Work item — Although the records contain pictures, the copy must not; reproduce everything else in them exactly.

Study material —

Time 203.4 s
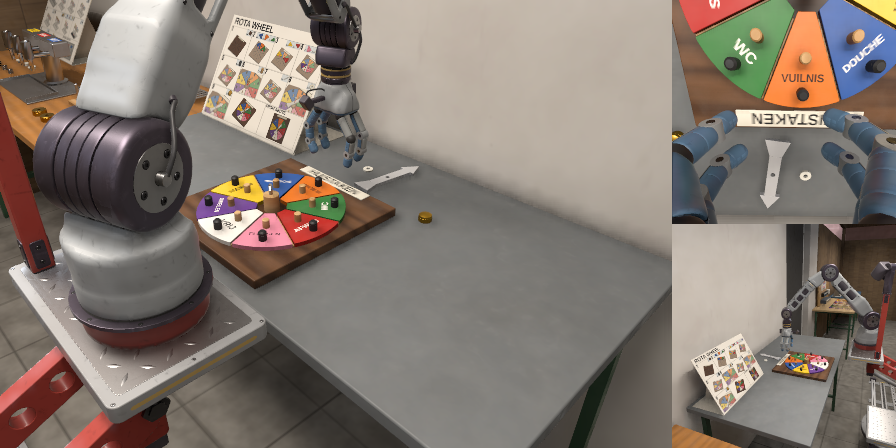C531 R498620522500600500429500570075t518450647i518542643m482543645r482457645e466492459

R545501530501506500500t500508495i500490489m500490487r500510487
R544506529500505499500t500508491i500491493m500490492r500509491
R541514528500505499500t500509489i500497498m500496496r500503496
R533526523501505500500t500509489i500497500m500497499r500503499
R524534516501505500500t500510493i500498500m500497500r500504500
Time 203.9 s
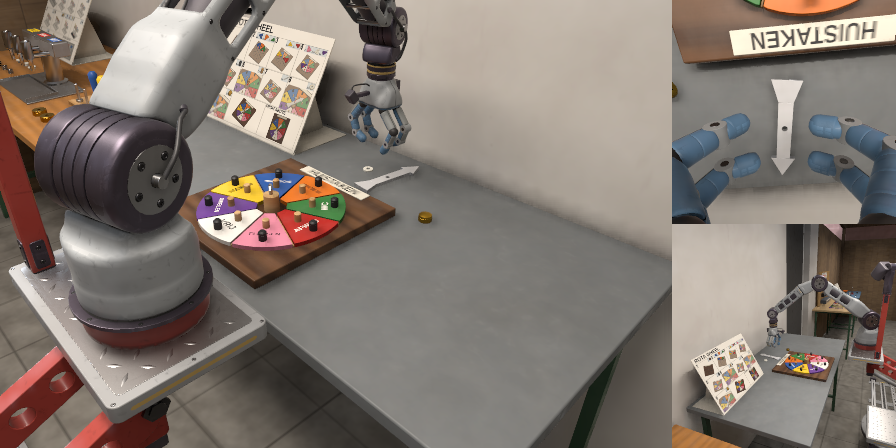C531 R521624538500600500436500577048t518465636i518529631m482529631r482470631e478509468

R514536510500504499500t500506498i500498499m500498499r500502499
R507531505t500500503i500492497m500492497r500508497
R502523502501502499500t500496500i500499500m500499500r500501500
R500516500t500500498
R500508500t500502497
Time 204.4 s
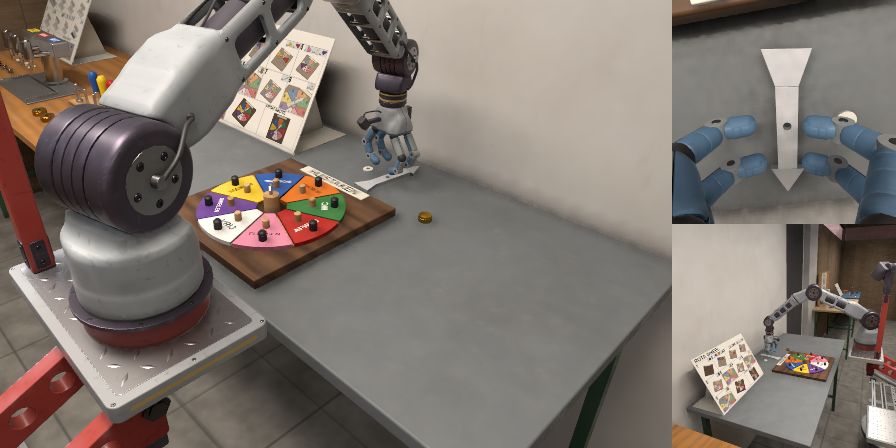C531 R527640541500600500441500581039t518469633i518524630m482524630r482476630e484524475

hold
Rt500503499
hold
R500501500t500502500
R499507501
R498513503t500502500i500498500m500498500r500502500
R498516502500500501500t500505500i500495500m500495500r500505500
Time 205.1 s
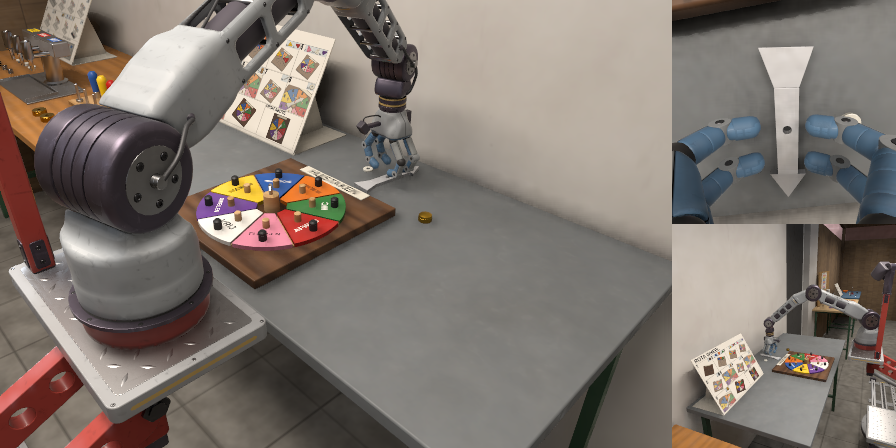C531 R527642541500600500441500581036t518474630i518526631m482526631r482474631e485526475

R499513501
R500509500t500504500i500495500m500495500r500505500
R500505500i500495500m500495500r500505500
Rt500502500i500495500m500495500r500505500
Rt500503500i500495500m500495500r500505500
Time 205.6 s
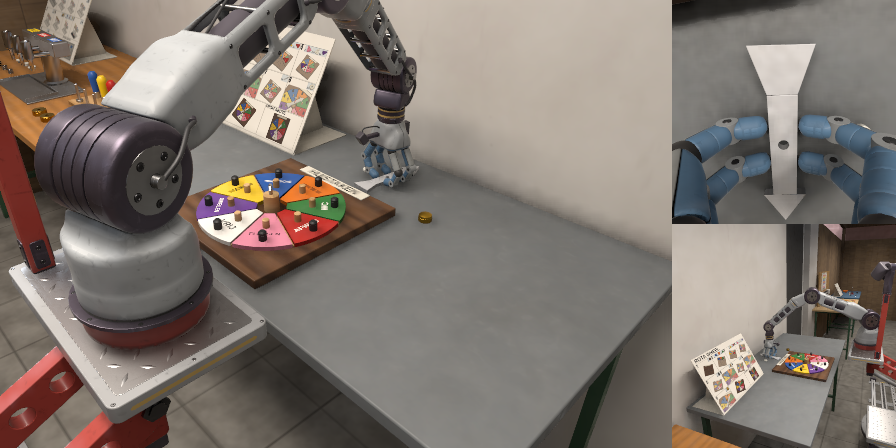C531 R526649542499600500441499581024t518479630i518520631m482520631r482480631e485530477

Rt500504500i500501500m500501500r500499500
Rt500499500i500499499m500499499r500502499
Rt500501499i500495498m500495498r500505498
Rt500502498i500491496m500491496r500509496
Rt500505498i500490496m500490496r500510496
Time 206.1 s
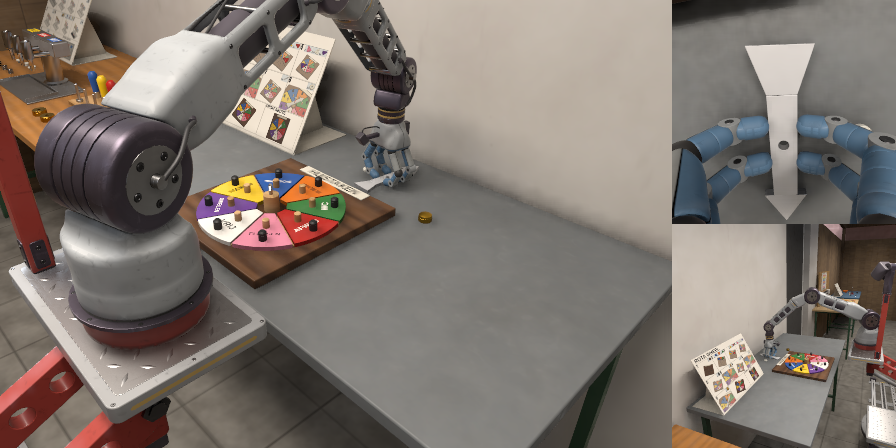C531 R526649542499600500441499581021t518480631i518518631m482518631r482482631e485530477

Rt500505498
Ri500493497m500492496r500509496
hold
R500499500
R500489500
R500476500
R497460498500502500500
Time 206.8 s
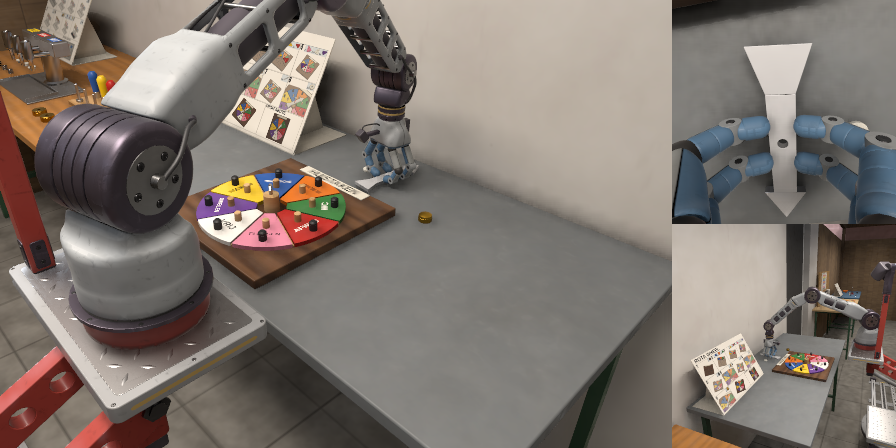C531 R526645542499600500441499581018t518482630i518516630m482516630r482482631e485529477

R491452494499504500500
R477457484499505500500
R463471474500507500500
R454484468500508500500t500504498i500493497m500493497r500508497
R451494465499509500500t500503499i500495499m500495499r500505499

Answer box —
Time 203.4 s
C531 R498620522500600500429500570075t518450647i518542643m482543645r482457645e466492459

R545501530501506500500t500508495i500490489m500490487r500510487
R544506529500505499500t500508491i500491493m500490492r500509491
R541514528500505499500t500509489i500497498m500496496r500503496
R533526523501505500500t500509489i500497500m500497499r500503499
R524534516501505500500t500510493i500498500m500497500r500504500
Time 203.9 s
C531 R521624538500600500436500577048t518465636i518529631m482529631r482470631e478509468

R514536510500504499500t500506498i500498499m500498499r500502499
R507531505t500500503i500492497m500492497r500508497
R502523502501502499500t500496500i500499500m500499500r500501500
R500516500t500500498
R500508500t500502497
Time 204.4 s
C531 R527640541500600500441500581039t518469633i518524630m482524630r482476630e484524475

hold
Rt500503499
hold
R500501500t500502500
R499507501
R498513503t500502500i500498500m500498500r500502500
R498516502500500501500t500505500i500495500m500495500r500505500
Time 205.1 s
C531 R527642541500600500441500581036t518474630i518526631m482526631r482474631e485526475

R499513501
R500509500t500504500i500495500m500495500r500505500
R500505500i500495500m500495500r500505500
Rt500502500i500495500m500495500r500505500
Rt500503500i500495500m500495500r500505500
Time 205.6 s
C531 R526649542499600500441499581024t518479630i518520631m482520631r482480631e485530477

Rt500504500i500501500m500501500r500499500
Rt500499500i500499499m500499499r500502499
Rt500501499i500495498m500495498r500505498
Rt500502498i500491496m500491496r500509496
Rt500505498i500490496m500490496r500510496
Time 206.1 s
C531 R526649542499600500441499581021t518480631i518518631m482518631r482482631e485530477

Rt500505498
Ri500493497m500492496r500509496
hold
R500499500
R500489500
R500476500
R497460498500502500500
Time 206.8 s
C531 R526645542499600500441499581018t518482630i518516630m482516630r482482631e485529477

R491452494499504500500
R477457484499505500500
R463471474500507500500
R454484468500508500500t500504498i500493497m500493497r500508497
R451494465499509500500t500503499i500495499m500495499r500505499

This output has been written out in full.